Is art, as Freud believed, a kind of socially acceptable wish fulfillment for a social infantile desires? A way of finding in imagination what we have lost in life? A sublimation of serial energy? A way of transmitting our hidden wishes or shameful secrets, our failures and losses and humiliations, into beautiful objects that win us wealth and admiration and all the serial fulfillment that we put off in order to do the work in the first place?

Sigmund Freud
Immanuel Kant

I suspect that message was in response to my quote in a previous conversation.

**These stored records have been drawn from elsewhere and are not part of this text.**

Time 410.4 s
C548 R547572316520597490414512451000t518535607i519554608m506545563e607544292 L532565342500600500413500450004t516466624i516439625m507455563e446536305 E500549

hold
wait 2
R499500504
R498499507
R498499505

The role of art, for Immanuel Kant, is to embody the most important ethical ideas. Art is a natural extension of philosophy. Kant held that we need to have art continually before us, so as to benefit from vivid illustrations and memorable symbols of good behavior and thereby keep the perverse parts of ourselves in check. He wanted to understand how the better, more reasonable parts of our natures could be strengthened so as to reliably win out over our inbuilt weaknesses and selfishness. Art helps us to be good.” 

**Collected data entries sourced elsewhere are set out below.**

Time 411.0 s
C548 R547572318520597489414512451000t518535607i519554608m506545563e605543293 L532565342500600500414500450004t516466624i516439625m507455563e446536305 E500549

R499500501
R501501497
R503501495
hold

Yes. “Art helps us to be Good.” That stuck with me. Art represents an Ideal. Going to the Met was always inspiring. Once, while wandering I was stopped by an 8th century BCE vase. An anonymous Assyrian artist had the sense of beauty and skill that demanded my attention. His talent had crafted it and, ten thousand years later, it gave me a sense of awe. (Yo, that is so awesome, dude.)

Thank you WTP. Now I am going to contemplate Freud …and my navel. (What the hell is ‘serial imagination’?)